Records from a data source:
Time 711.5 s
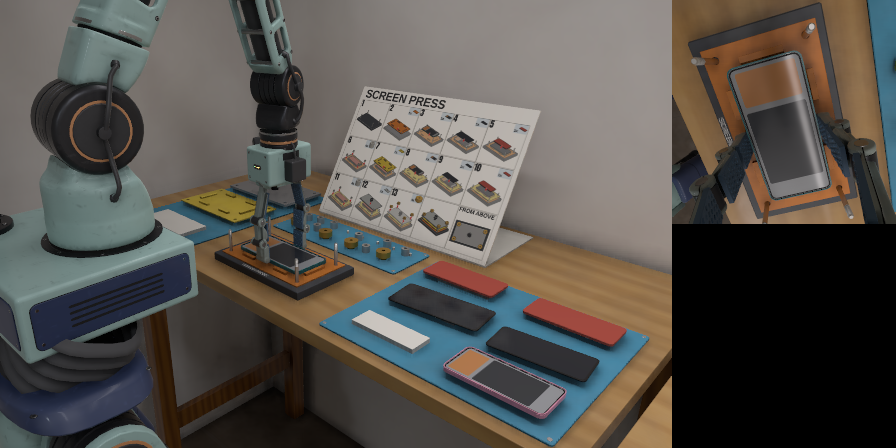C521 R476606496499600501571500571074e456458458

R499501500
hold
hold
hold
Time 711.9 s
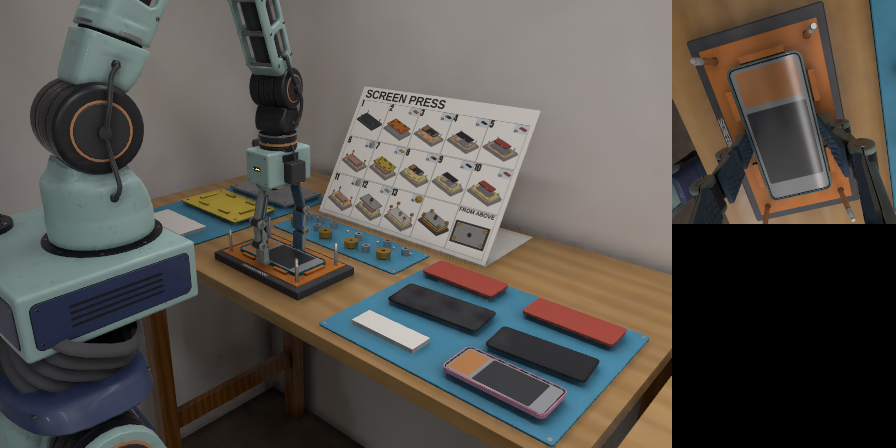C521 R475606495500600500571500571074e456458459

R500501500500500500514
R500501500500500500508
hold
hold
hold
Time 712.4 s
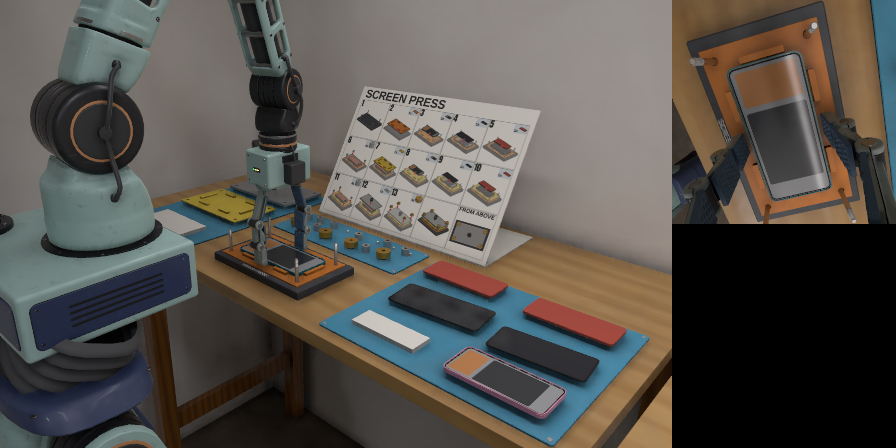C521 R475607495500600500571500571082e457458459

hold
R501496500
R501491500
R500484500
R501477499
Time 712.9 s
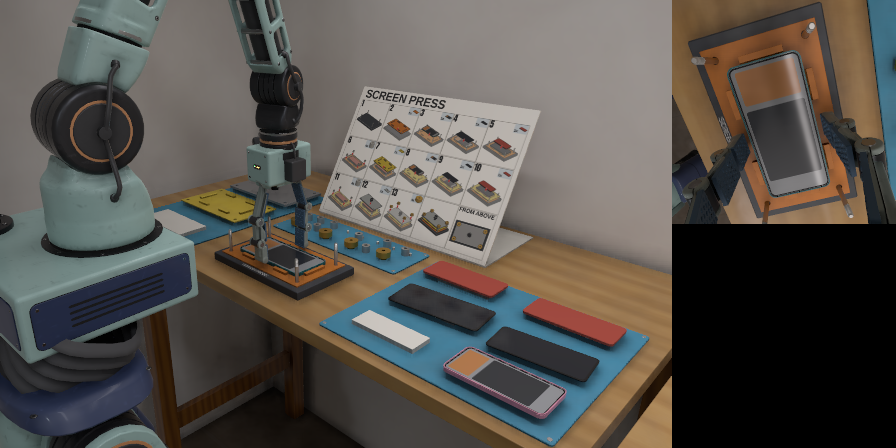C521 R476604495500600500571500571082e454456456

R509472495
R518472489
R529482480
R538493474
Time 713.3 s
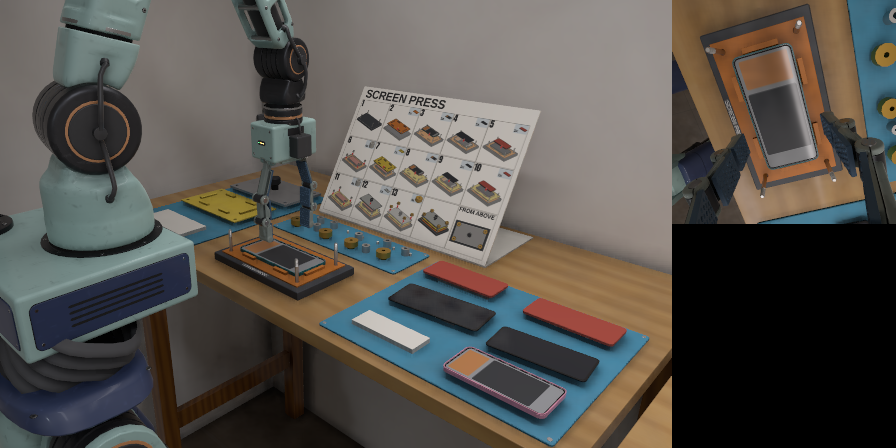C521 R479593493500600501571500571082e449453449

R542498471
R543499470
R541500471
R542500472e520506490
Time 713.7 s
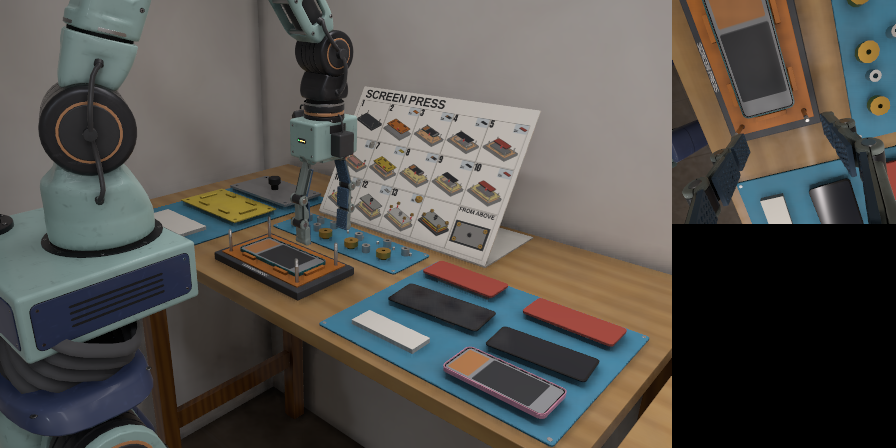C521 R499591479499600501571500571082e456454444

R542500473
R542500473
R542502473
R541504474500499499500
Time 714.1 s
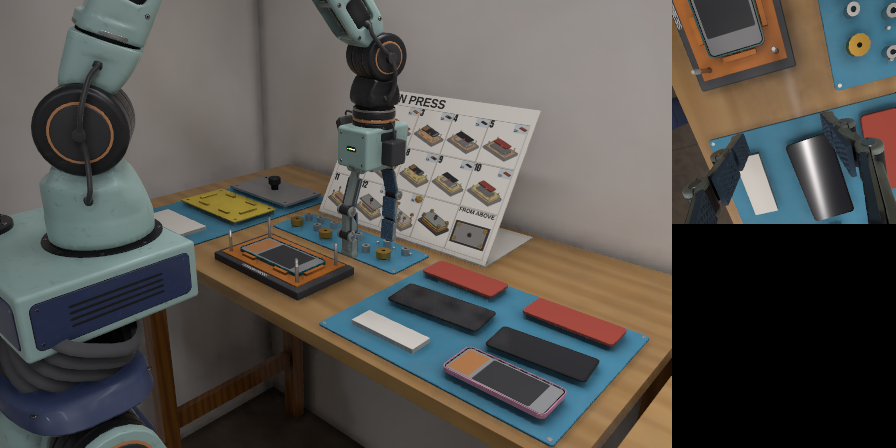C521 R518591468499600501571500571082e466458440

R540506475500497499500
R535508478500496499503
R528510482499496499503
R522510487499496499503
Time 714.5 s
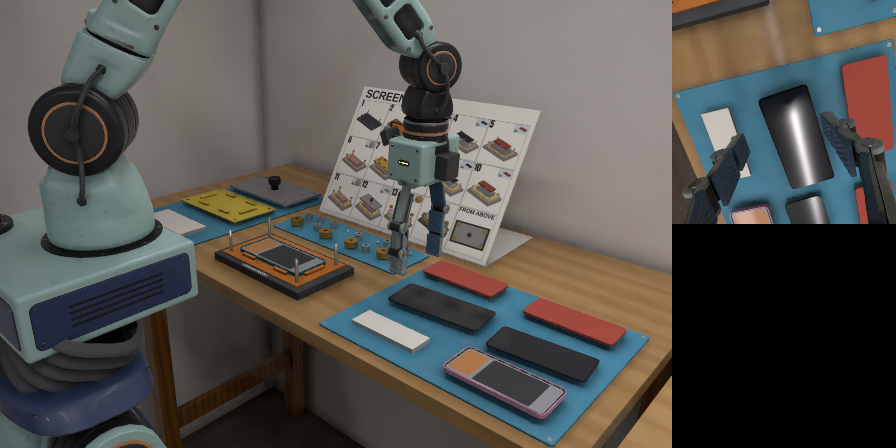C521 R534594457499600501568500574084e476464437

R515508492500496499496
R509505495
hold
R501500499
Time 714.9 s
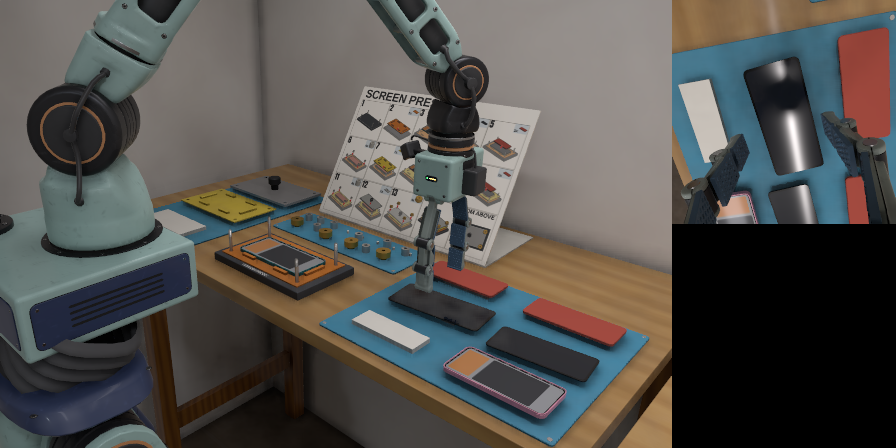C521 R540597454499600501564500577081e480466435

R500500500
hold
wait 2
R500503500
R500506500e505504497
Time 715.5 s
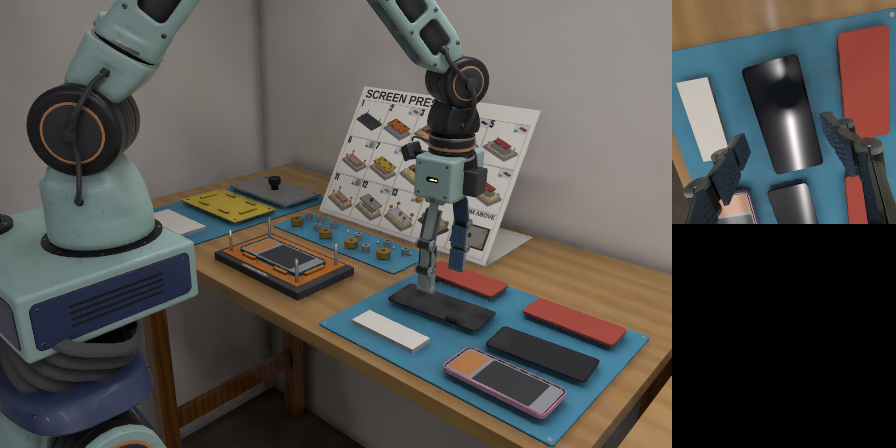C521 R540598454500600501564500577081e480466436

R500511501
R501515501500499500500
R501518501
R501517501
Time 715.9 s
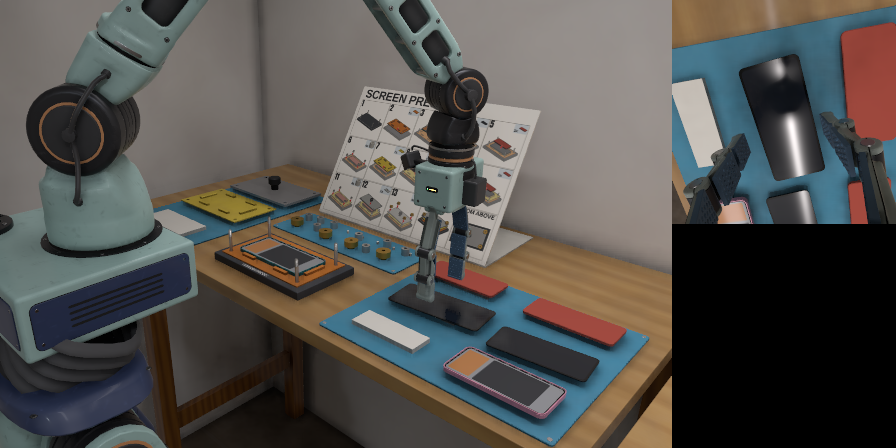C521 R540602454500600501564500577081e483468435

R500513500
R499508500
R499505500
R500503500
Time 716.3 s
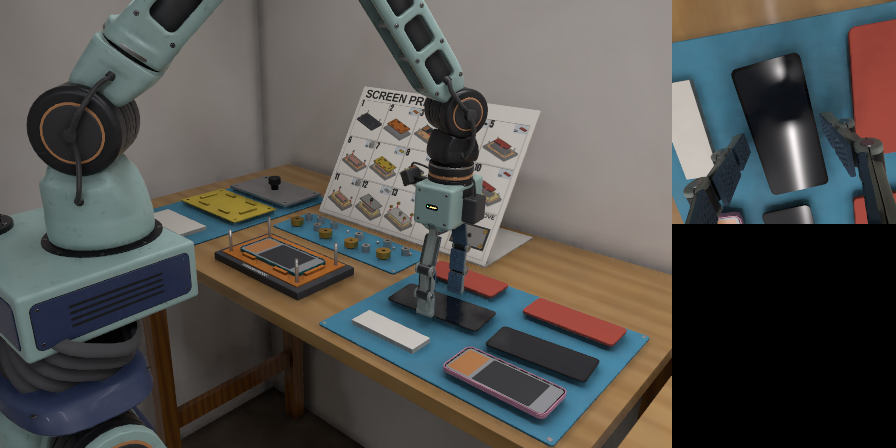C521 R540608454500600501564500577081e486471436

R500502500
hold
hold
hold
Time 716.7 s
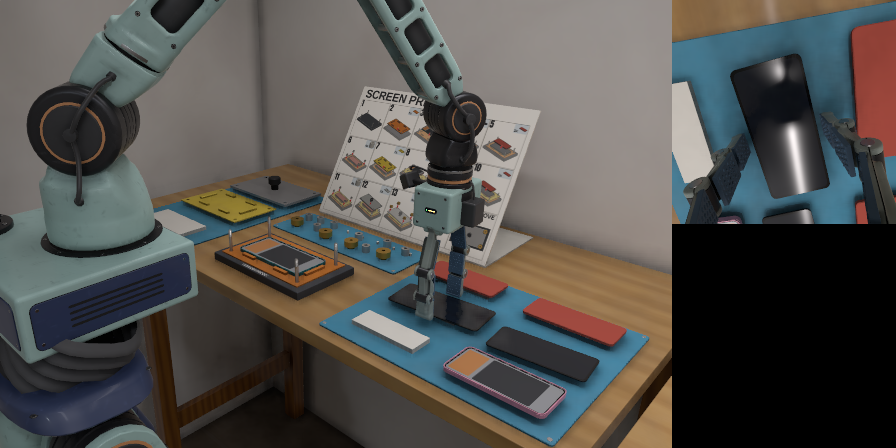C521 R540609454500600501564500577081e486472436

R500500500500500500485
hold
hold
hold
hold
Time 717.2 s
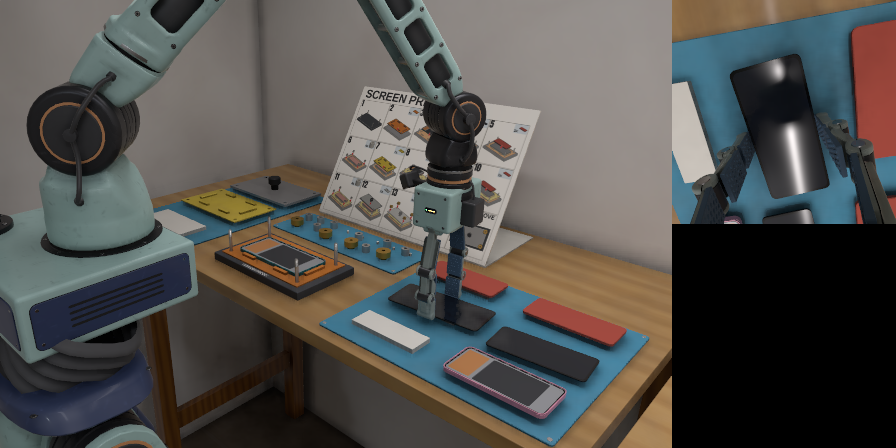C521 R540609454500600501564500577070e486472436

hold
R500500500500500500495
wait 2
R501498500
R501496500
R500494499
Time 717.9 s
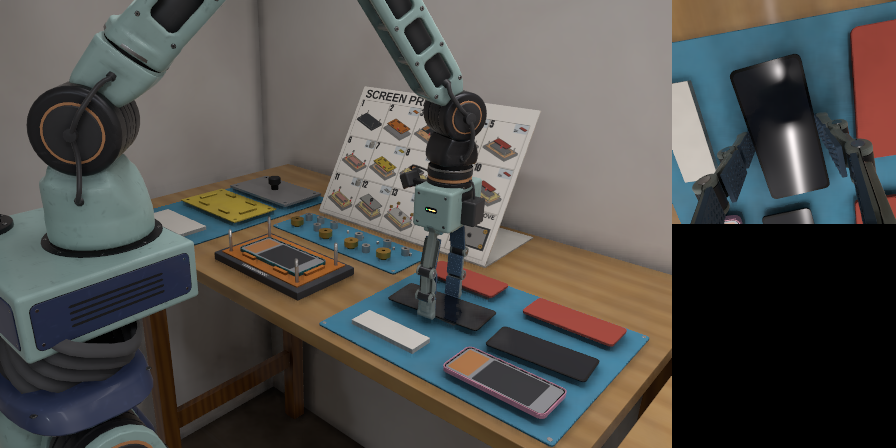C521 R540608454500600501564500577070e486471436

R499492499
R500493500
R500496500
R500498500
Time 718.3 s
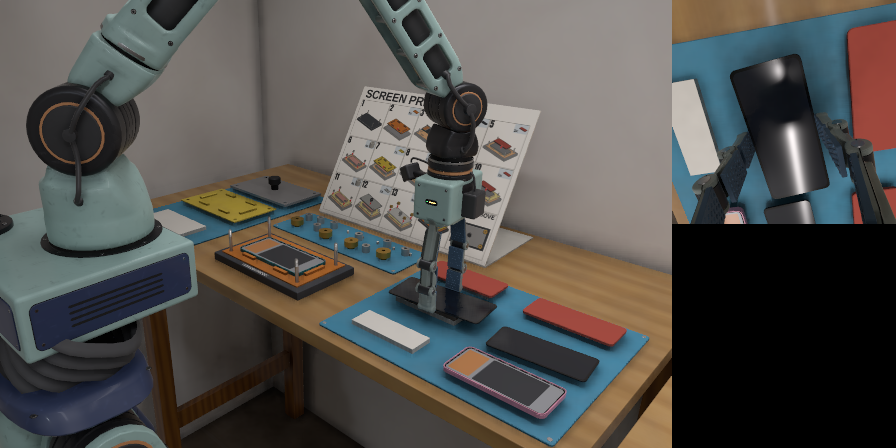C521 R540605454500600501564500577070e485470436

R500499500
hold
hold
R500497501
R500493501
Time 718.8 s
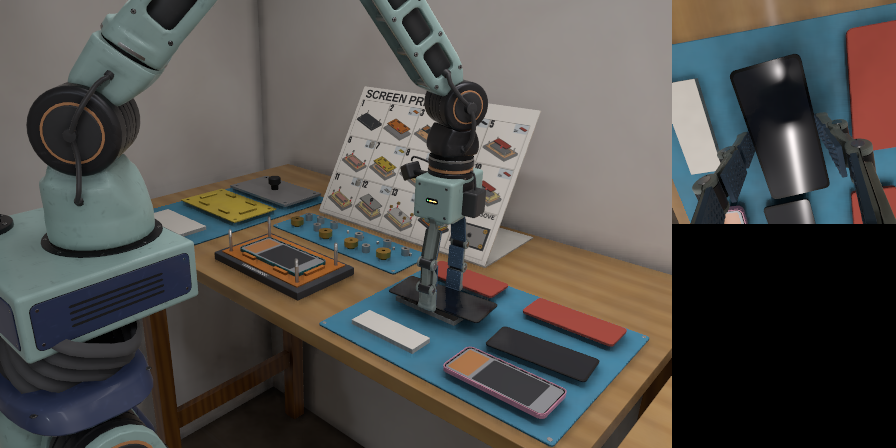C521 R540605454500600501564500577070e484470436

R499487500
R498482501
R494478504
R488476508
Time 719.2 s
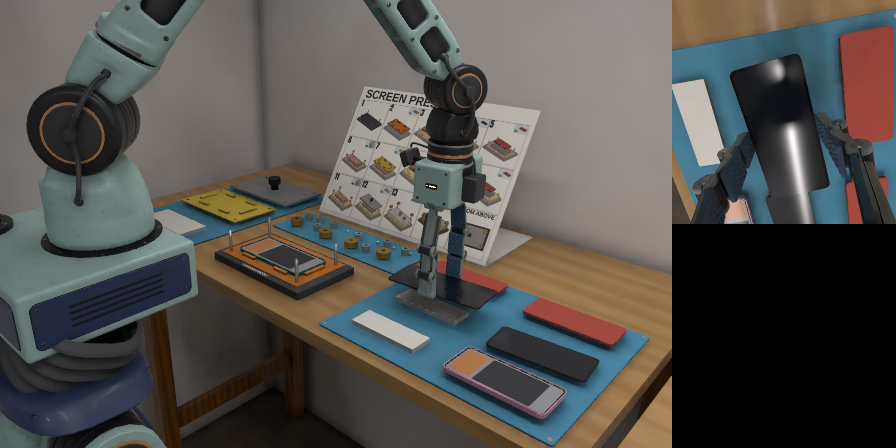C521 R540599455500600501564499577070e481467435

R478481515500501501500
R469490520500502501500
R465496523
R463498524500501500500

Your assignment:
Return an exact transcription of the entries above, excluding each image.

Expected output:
Time 711.5 s
C521 R476606496499600501571500571074e456458458

R499501500
hold
hold
hold
Time 711.9 s
C521 R475606495500600500571500571074e456458459

R500501500500500500514
R500501500500500500508
hold
hold
hold
Time 712.4 s
C521 R475607495500600500571500571082e457458459

hold
R501496500
R501491500
R500484500
R501477499
Time 712.9 s
C521 R476604495500600500571500571082e454456456

R509472495
R518472489
R529482480
R538493474
Time 713.3 s
C521 R479593493500600501571500571082e449453449

R542498471
R543499470
R541500471
R542500472e520506490
Time 713.7 s
C521 R499591479499600501571500571082e456454444

R542500473
R542500473
R542502473
R541504474500499499500
Time 714.1 s
C521 R518591468499600501571500571082e466458440

R540506475500497499500
R535508478500496499503
R528510482499496499503
R522510487499496499503
Time 714.5 s
C521 R534594457499600501568500574084e476464437

R515508492500496499496
R509505495
hold
R501500499
Time 714.9 s
C521 R540597454499600501564500577081e480466435

R500500500
hold
wait 2
R500503500
R500506500e505504497
Time 715.5 s
C521 R540598454500600501564500577081e480466436

R500511501
R501515501500499500500
R501518501
R501517501
Time 715.9 s
C521 R540602454500600501564500577081e483468435

R500513500
R499508500
R499505500
R500503500
Time 716.3 s
C521 R540608454500600501564500577081e486471436

R500502500
hold
hold
hold
Time 716.7 s
C521 R540609454500600501564500577081e486472436

R500500500500500500485
hold
hold
hold
hold
Time 717.2 s
C521 R540609454500600501564500577070e486472436

hold
R500500500500500500495
wait 2
R501498500
R501496500
R500494499
Time 717.9 s
C521 R540608454500600501564500577070e486471436

R499492499
R500493500
R500496500
R500498500
Time 718.3 s
C521 R540605454500600501564500577070e485470436

R500499500
hold
hold
R500497501
R500493501
Time 718.8 s
C521 R540605454500600501564500577070e484470436

R499487500
R498482501
R494478504
R488476508
Time 719.2 s
C521 R540599455500600501564499577070e481467435

R478481515500501501500
R469490520500502501500
R465496523
R463498524500501500500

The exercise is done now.